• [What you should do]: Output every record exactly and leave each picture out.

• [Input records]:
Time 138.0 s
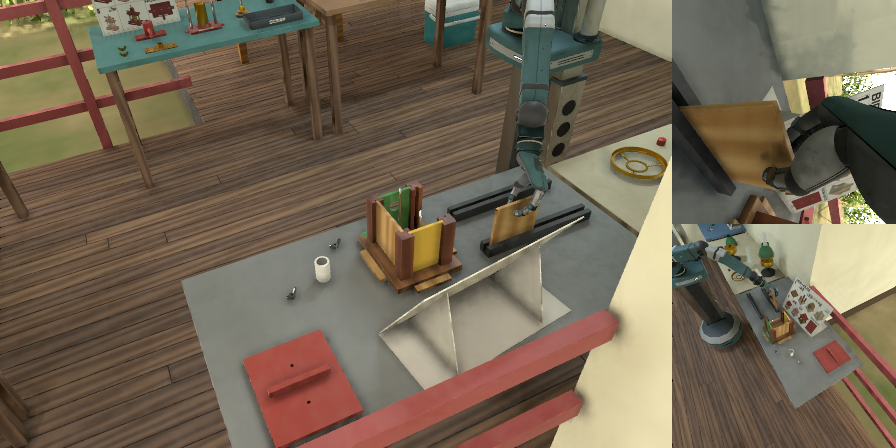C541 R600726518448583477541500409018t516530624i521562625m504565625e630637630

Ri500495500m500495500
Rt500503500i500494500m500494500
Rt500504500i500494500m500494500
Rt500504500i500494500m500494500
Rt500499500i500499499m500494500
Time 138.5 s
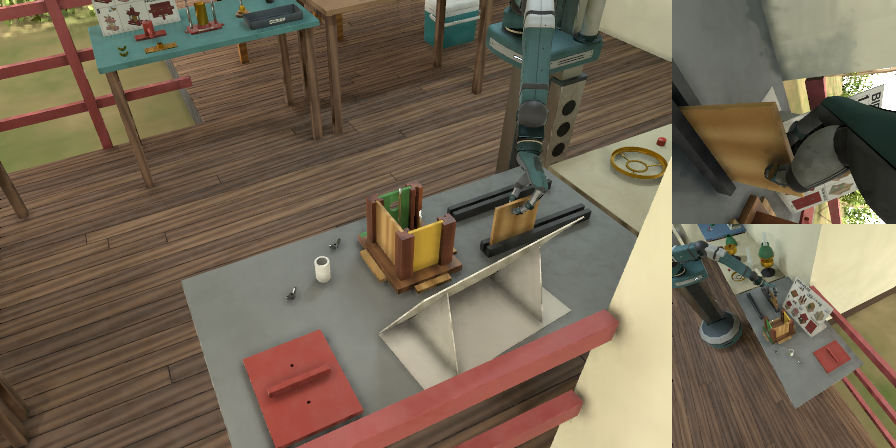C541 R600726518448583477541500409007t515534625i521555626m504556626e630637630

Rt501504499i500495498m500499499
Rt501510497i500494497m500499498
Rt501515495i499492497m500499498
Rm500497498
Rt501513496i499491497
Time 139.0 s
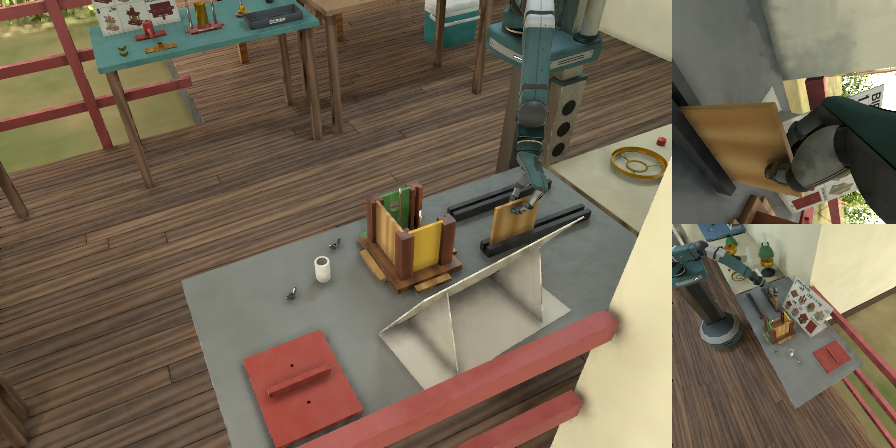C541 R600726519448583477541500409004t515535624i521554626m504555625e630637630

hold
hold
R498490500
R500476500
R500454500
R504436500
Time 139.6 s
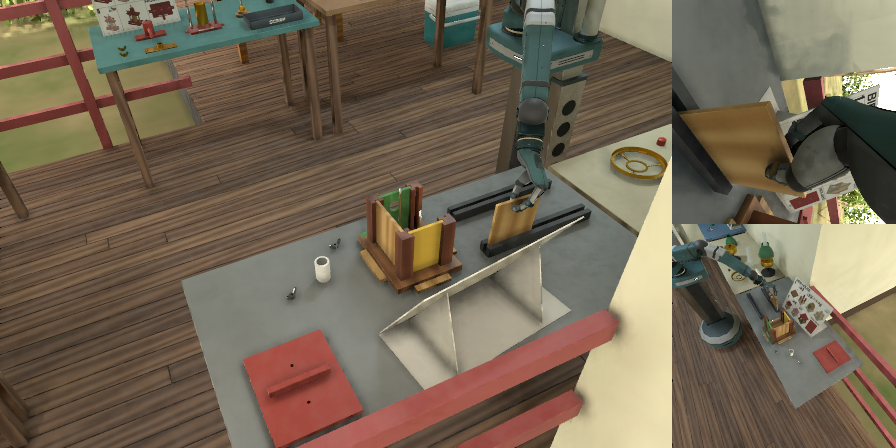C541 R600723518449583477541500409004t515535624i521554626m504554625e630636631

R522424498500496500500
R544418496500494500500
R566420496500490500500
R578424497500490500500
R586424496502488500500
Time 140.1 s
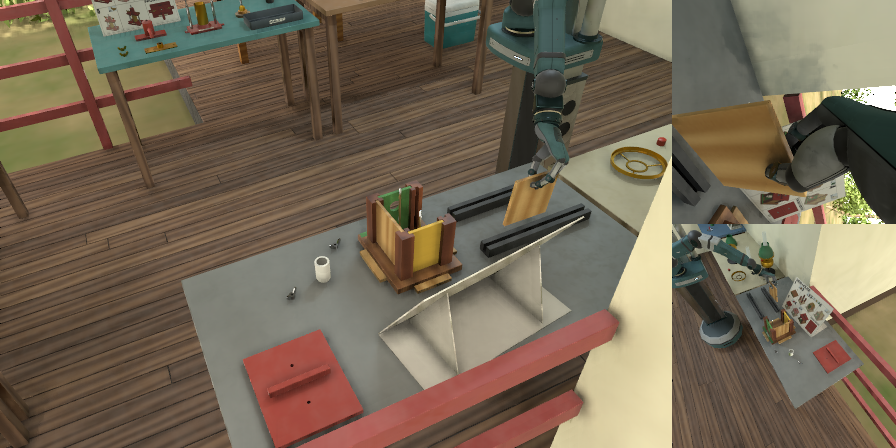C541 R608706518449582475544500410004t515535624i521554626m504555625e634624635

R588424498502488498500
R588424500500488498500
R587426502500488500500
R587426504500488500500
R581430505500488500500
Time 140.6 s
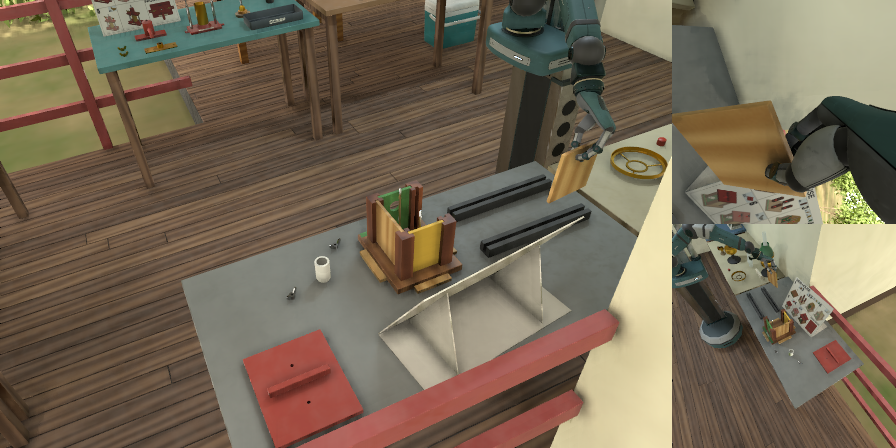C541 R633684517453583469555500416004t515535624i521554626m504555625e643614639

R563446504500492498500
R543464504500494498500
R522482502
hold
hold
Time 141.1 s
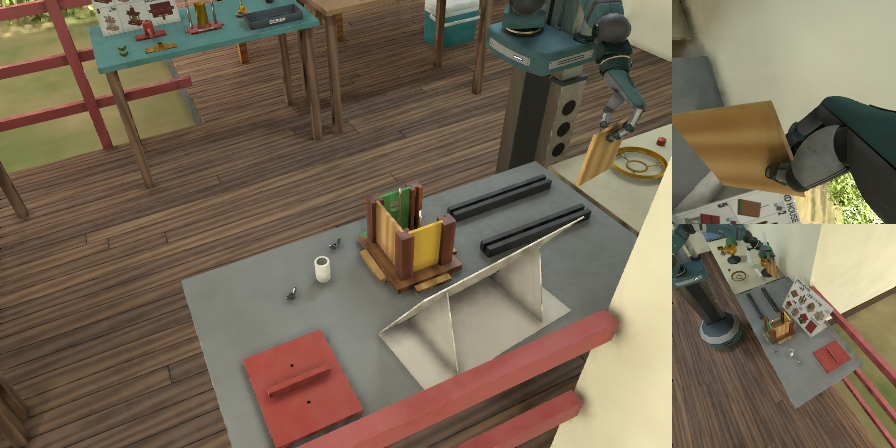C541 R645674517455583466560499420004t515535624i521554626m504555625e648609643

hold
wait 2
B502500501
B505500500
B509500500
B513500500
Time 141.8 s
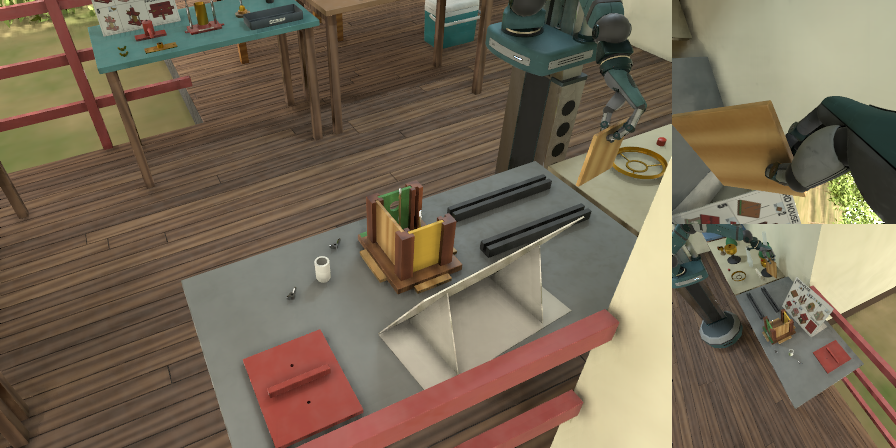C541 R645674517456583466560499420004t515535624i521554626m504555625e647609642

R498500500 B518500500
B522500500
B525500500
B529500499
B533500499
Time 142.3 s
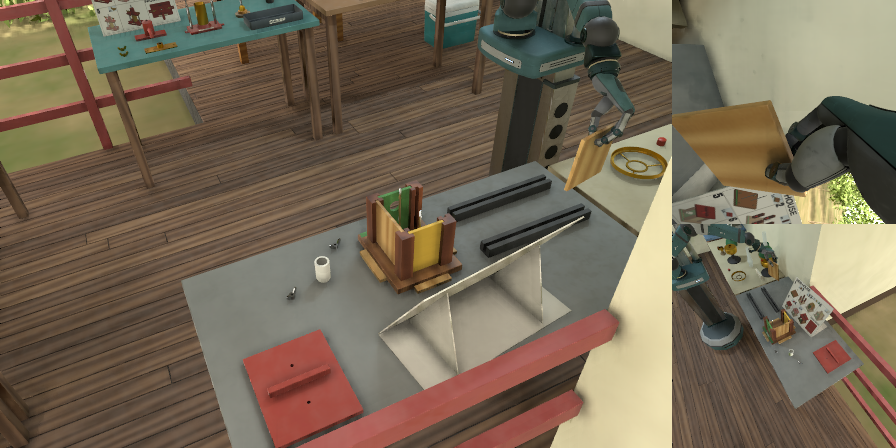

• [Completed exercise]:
Time 138.0 s
C541 R600726518448583477541500409018t516530624i521562625m504565625e630637630

Ri500495500m500495500
Rt500503500i500494500m500494500
Rt500504500i500494500m500494500
Rt500504500i500494500m500494500
Rt500499500i500499499m500494500
Time 138.5 s
C541 R600726518448583477541500409007t515534625i521555626m504556626e630637630

Rt501504499i500495498m500499499
Rt501510497i500494497m500499498
Rt501515495i499492497m500499498
Rm500497498
Rt501513496i499491497
Time 139.0 s
C541 R600726519448583477541500409004t515535624i521554626m504555625e630637630

hold
hold
R498490500
R500476500
R500454500
R504436500
Time 139.6 s
C541 R600723518449583477541500409004t515535624i521554626m504554625e630636631

R522424498500496500500
R544418496500494500500
R566420496500490500500
R578424497500490500500
R586424496502488500500
Time 140.1 s
C541 R608706518449582475544500410004t515535624i521554626m504555625e634624635

R588424498502488498500
R588424500500488498500
R587426502500488500500
R587426504500488500500
R581430505500488500500
Time 140.6 s
C541 R633684517453583469555500416004t515535624i521554626m504555625e643614639

R563446504500492498500
R543464504500494498500
R522482502
hold
hold
Time 141.1 s
C541 R645674517455583466560499420004t515535624i521554626m504555625e648609643

hold
wait 2
B502500501
B505500500
B509500500
B513500500
Time 141.8 s
C541 R645674517456583466560499420004t515535624i521554626m504555625e647609642

R498500500 B518500500
B522500500
B525500500
B529500499
B533500499
Time 142.3 s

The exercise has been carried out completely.